The second method of providing spatial resolution is to use either structured illumination or structured detection of the field of view along with a single-element PC device. We shall term this method “basis scan” (BS). In this technique one employs an external spatial light modulator (SLM), composed of N pixels, either on the illumination source of the field of view, or on the light received from the field of view by the imaging system at a secondary image plane within the instrument. In either case, the light is ultimately collected into a single-element PC detector. If N pixels are to be acquired in the image, then N unique and orthogonal patterns must be applied to the SLM. The set of N measurements is inverted to obtain an N-pixel image. In the shot-noise limit, the recovered image has an SNR that scales as P/2, nearly the same as the raster-scanning technique in the shot-noise limit. In the dark-noise limit the BS technique is significantly superior to the RS technique as far more signal—from N/2 pixels instead of just from 1 pixel—is acquired by the detector in BS compared to RS. One disadvantage of the BS technique is that it is often limited by the speed of the SLM—e.g. a digital micromirror device can only produce on the order of 50,000 patterns per second, meaning that to acquire 1 Mpix image would require about 20 seconds, which can be too long for many applications (including video processing.)

The third technique is to use a PC detector that has spatial resolution. One such device is the electron-multiplying CCD (EM-CCD) which can achieve near photon-counting performance in an array format (though with limited temporal resolution). For wavelengths which are visible to silicon detectors (shorter than 1 um) the EM-CCD is often an attractive choice. The MCP-PMTs as described above are also used to provide spatially resolved SPC data.

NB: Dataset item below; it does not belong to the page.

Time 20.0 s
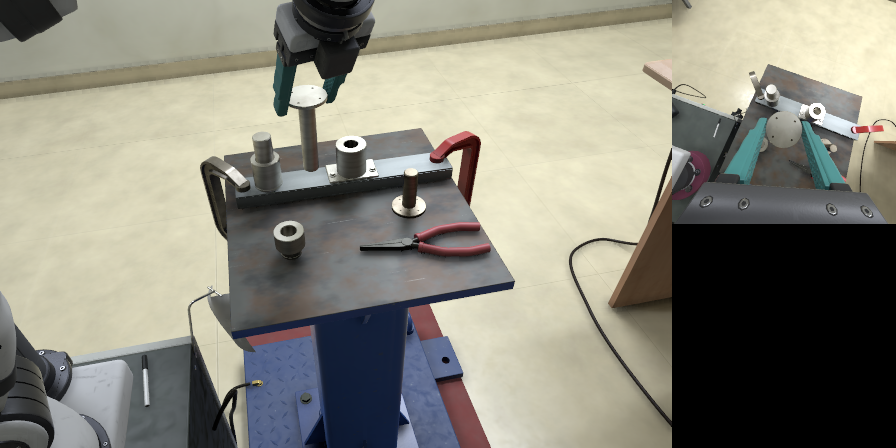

Thus there is a need for a device and method for producing spatially- and temporally-resolved single photon counting with reasonable cost and performance and with higher throughput than is currently available in the state of the art.

SUMMARY OF THE INVENTION

The present invention will improve the performance of instruments that acquire spatially- and temporally-resolved photon-counting data. The performance gain comes from the compressive sensing techniques described in the Background section above, which allow faster acquisition times and/or higher signal to noise ratios compared to the state of the art (BS or RS). The signal to noise ratio at each pixel will be approximately the same at every pixel as in the original single-element detector. (The average photon counts will be reduced by a factor of 2 at every pixel due to the 50% duty cycle of the spatial light modulator.) The technique relies on an SLM to provide spatial resolution and a single-element PC detector, along with inversion of the CS data. Using CS it is possible to acquire a number M, which is far fewer then N, measurements which provides a speed up or SNR improvement. A typical ratio of M/N for still images is about 10% for high quality reconstruction, representing a 10× improvement over RS. The useful M/N ratio should decrease further in the case where the data is also temporally-resolved, as the data cube (2 spatial dimensions and 1 temporal dimension) is much larger than in the 2D case, and sparsity should yield an even greater advantage for CS over BS. The present invention may employ the CS reconstruction techniques disclosed in Baraniuk et al., U.S. Pat. No. 7,271,747. Some specific applications include: failure analysis and debug of integrated circuits and LIDAR (Laser Detection and Ranging).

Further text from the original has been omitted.